El actual proyecto de ley no mejora la legislación vigente sobre el aborto voluntario, que debiera ser su principal objetivo. Y por las características sectarias de alguno de sus principios, tampoco ayuda a establecer el consenso necesario sobre una cuestión que, debido a sus profundas implicaciones éticas, divide profundamente a la sociedad española. Si la ley regulara un plazo para abortar, fundado en el consenso médico y científico sobre el momento a partir del cual un feto es viable fuera de la madre, se trataría de una ley de plazos, que proporciona mayor seguridad jurídica y es más respetuosa con la autonomía de la mujer enfrentada al dilema de interrumpir o no su embarazo por motivos íntimos.
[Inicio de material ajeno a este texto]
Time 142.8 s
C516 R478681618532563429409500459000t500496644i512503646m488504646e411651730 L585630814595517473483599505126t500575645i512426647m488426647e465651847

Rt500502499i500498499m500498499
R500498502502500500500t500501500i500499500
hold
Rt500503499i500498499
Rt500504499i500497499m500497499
La alternativa que defiende Unión Progreso y Democracia es la despenalización de la interrupción voluntaria del embarazo mediante una ley de plazos que deje a la mujer gestante la decisión definitiva sobre la interrupción del embarazo dentro de un plazo legal mayor que el actual de 14 semanas, que deberá ser establecido en base al consenso médico y científico sobre la viabilidad del feto y sobre la detección precoz de malformaciones, con el objetivo de conciliar el derecho de la madre a una maternidad consentida y la protección del no nacido, bien jurídico protegido tal y como reconocen la Constitución y la jurisprudencia. En todo caso, la ley deberá prever la posibilidad de interrumpir el embarazo fuera de plazo si posteriormente se detectan anomalías que hagan inviable el feto o circunstancias sobrevenidas que pongan en riesgo la salud de la madre.
Los poderes públicos han de garantizar el derecho de la mujer a recibir una información objetiva e imparcial sobre el aborto y también sobre las ayudas públicas a la maternidad o el procedimiento aplicable para la adopción. Pero cualquier otra exigencia, sea moral o de supuestos clínicos, mezclaría cuestiones extralegales y traería como consecuencia tratar a la mujer gestante como una menor de edad necesitada de tutela, en lugar de como a una ciudadana responsable y autónoma en plenitud de derechos y obligaciones.
En fin, que nuestro partido rechaza el proyecto aprobado por el Gobierno de Rajoy en la forma y en el fondo, por ser una iniciativa que busca la confrontación en vez del acuerdo y también porque empeora sustancialmente la regulación actual al implantar una ley de supuestos mucho más restrictiva que la de 1985, que genera una enorme inseguridad jurídica a mujeres y profesionales de la salud y que resulta absolutamente incompatible con la sociedad española del siglo XXI.
Estamos ante una ley confesional, propia de una España en blanco y negro que los más reaccionarios del Partido Popular y del Gobierno parecen empeñados en recuperar. Pero por suerte para todos, y al margen de la ideología de cada cual, la sociedad española de hoy no se parece en nada a aquella que Rajoy mira con nostalgia. Si algo podemos afirmar sin miedo a equivocarnos es que esa España del NO-DO no volverá. Apúntese, pues, señor presidente, un nuevo fracaso y un nuevo motivo para el divorcio entre su Gobierno y el conjunto los españoles.
Rosa Díez es portavoz de Unión Progreso y Democracia y diputada nacional.